Lab managers will then be able to do everything that QC users can do within the applications controlled by the MAC.

Figure 8: Sharing the permissions associated with one role within another role. In this example, the QC User role permissions will be
inherited by the Lab manager role.

As well as being able to apply the permissions from another role to the role you are configuring, you can also decide to share the
permissions of the current role with another role within the MAC system. So, let us assume there is a Facility Manager role, which
needs to have all of the capabilities of the Lab Manager role.
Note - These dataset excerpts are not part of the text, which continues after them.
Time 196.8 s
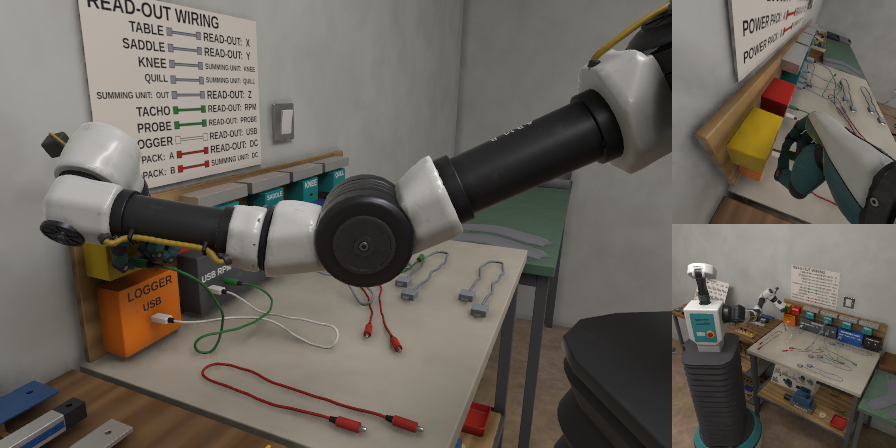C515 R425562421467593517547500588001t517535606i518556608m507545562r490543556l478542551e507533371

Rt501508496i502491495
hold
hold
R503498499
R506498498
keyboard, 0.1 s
To set this up, access the Has These Member Roles tab within
figure 7, and Add the Facility Manager role to the list (figure 9). This will ensure that all users assigned to the Facility Manager role
will be able to access all of the functions associated with the Lab Manager role.

Figure 9: Sharing the permissions associated with one role within another role. In this example, the Facility Manager role will inherit
all of the capabilities of the Lab Manager role.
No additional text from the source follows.